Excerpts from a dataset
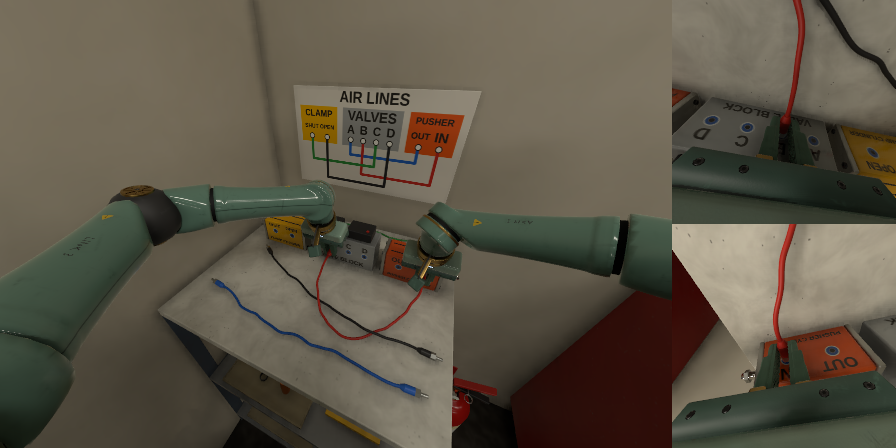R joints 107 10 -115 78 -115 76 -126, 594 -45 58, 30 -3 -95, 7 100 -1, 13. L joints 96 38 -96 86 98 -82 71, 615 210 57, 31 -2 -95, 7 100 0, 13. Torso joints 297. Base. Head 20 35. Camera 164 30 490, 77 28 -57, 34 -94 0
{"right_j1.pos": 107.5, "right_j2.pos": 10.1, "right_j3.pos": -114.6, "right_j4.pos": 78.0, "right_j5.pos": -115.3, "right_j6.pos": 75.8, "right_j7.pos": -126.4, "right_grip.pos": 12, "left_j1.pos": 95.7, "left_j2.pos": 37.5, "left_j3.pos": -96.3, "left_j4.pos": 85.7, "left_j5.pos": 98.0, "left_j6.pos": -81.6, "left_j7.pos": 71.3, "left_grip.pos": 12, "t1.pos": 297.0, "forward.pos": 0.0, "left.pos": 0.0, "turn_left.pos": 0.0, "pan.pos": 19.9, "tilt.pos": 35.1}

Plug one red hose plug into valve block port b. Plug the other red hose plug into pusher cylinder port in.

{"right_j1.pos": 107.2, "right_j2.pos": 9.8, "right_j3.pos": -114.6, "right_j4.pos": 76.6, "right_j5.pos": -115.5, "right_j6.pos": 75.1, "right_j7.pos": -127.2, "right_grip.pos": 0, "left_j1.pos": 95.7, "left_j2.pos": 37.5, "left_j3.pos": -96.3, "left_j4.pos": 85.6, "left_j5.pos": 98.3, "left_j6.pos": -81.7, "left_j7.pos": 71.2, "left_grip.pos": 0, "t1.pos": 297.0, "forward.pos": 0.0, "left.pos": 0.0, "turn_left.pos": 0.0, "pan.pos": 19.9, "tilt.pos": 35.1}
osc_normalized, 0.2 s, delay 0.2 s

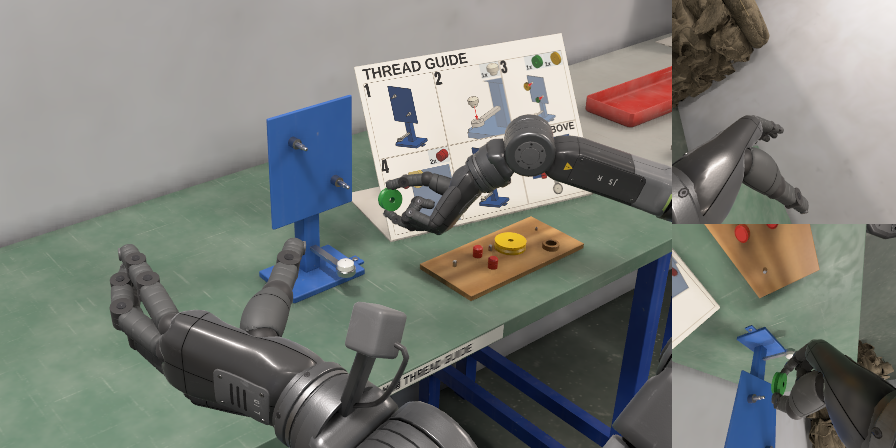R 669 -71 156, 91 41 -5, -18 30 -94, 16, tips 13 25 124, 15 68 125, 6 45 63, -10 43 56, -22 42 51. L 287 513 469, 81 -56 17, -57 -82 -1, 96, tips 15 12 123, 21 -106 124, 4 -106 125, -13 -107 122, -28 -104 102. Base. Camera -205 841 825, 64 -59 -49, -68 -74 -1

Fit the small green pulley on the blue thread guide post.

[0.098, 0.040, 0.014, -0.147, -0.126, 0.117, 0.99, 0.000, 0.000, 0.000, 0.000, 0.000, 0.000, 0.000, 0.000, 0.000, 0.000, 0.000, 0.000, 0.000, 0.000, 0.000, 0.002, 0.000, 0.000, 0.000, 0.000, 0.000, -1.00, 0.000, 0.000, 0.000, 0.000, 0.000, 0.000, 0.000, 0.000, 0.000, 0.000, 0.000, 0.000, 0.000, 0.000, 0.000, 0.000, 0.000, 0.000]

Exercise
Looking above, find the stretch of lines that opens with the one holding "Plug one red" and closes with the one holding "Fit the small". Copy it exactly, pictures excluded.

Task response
Plug one red hose plug into valve block port b. Plug the other red hose plug into pusher cylinder port in.

{"right_j1.pos": 107.2, "right_j2.pos": 9.8, "right_j3.pos": -114.6, "right_j4.pos": 76.6, "right_j5.pos": -115.5, "right_j6.pos": 75.1, "right_j7.pos": -127.2, "right_grip.pos": 0, "left_j1.pos": 95.7, "left_j2.pos": 37.5, "left_j3.pos": -96.3, "left_j4.pos": 85.6, "left_j5.pos": 98.3, "left_j6.pos": -81.7, "left_j7.pos": 71.2, "left_grip.pos": 0, "t1.pos": 297.0, "forward.pos": 0.0, "left.pos": 0.0, "turn_left.pos": 0.0, "pan.pos": 19.9, "tilt.pos": 35.1}
osc_normalized, 0.2 s, delay 0.2 s

R 669 -71 156, 91 41 -5, -18 30 -94, 16, tips 13 25 124, 15 68 125, 6 45 63, -10 43 56, -22 42 51. L 287 513 469, 81 -56 17, -57 -82 -1, 96, tips 15 12 123, 21 -106 124, 4 -106 125, -13 -107 122, -28 -104 102. Base. Camera -205 841 825, 64 -59 -49, -68 -74 -1

Fit the small green pulley on the blue thread guide post.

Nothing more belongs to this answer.